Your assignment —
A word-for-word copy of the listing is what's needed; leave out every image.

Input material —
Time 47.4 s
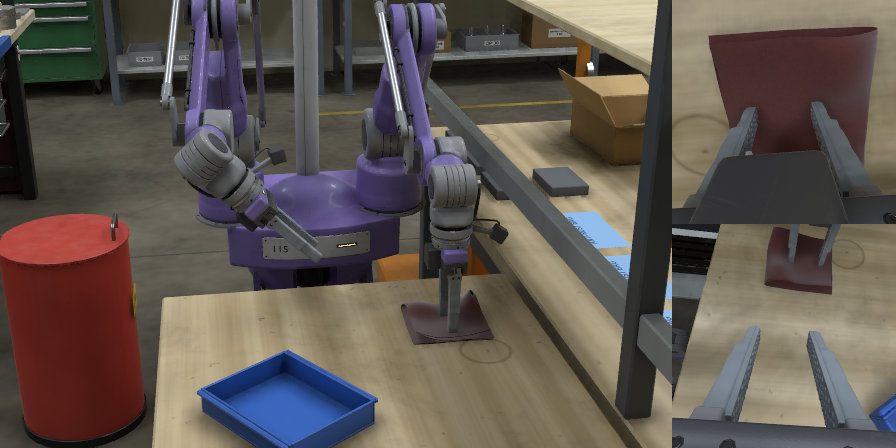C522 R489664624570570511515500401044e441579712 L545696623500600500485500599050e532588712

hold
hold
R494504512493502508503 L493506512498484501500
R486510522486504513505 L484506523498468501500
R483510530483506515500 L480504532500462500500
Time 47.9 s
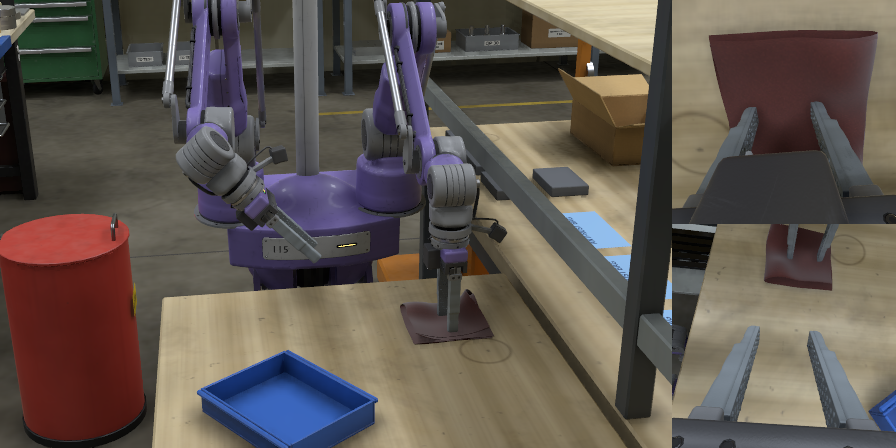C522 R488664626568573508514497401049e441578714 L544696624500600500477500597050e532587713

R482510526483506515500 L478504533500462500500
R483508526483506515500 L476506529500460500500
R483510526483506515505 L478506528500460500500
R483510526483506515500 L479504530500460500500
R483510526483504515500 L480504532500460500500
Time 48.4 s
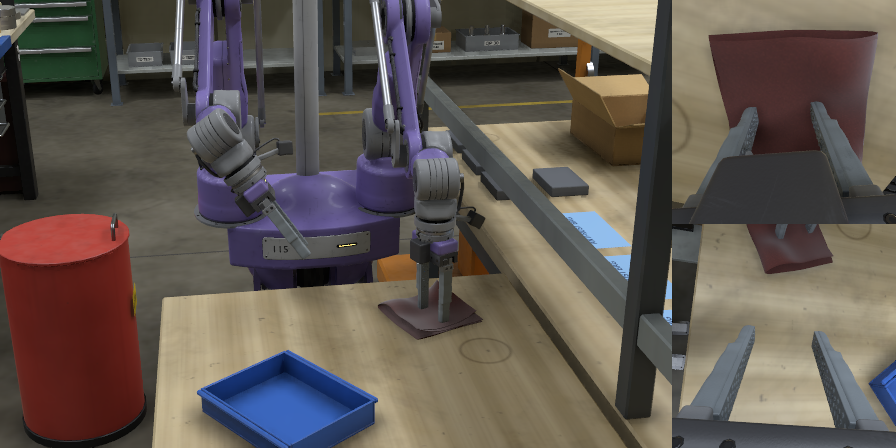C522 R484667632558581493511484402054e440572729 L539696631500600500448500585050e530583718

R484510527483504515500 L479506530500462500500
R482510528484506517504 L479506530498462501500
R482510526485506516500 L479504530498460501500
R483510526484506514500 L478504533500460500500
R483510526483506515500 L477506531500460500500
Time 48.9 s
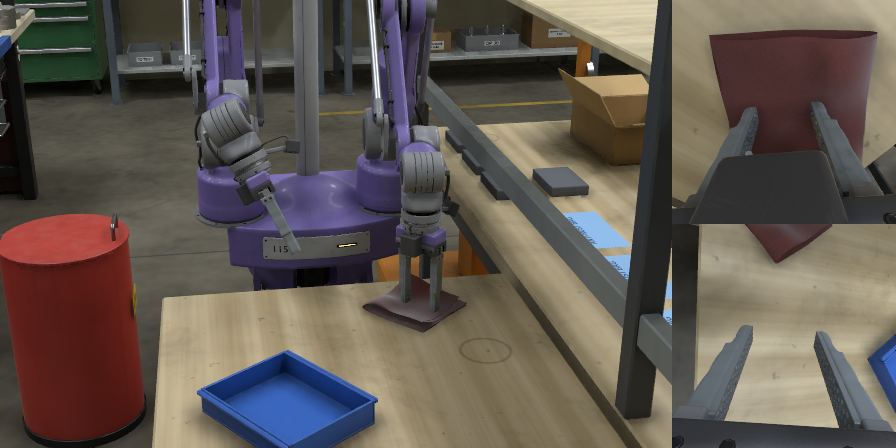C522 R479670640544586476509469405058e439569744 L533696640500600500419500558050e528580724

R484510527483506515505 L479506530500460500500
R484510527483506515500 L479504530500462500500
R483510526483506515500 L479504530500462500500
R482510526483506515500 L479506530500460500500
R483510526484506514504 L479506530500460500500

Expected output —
Time 47.4 s
C522 R489664624570570511515500401044e441579712 L545696623500600500485500599050e532588712

hold
hold
R494504512493502508503 L493506512498484501500
R486510522486504513505 L484506523498468501500
R483510530483506515500 L480504532500462500500
Time 47.9 s
C522 R488664626568573508514497401049e441578714 L544696624500600500477500597050e532587713

R482510526483506515500 L478504533500462500500
R483508526483506515500 L476506529500460500500
R483510526483506515505 L478506528500460500500
R483510526483506515500 L479504530500460500500
R483510526483504515500 L480504532500460500500
Time 48.4 s
C522 R484667632558581493511484402054e440572729 L539696631500600500448500585050e530583718

R484510527483504515500 L479506530500462500500
R482510528484506517504 L479506530498462501500
R482510526485506516500 L479504530498460501500
R483510526484506514500 L478504533500460500500
R483510526483506515500 L477506531500460500500
Time 48.9 s
C522 R479670640544586476509469405058e439569744 L533696640500600500419500558050e528580724

R484510527483506515505 L479506530500460500500
R484510527483506515500 L479504530500462500500
R483510526483506515500 L479504530500462500500
R482510526483506515500 L479506530500460500500
R483510526484506514504 L479506530500460500500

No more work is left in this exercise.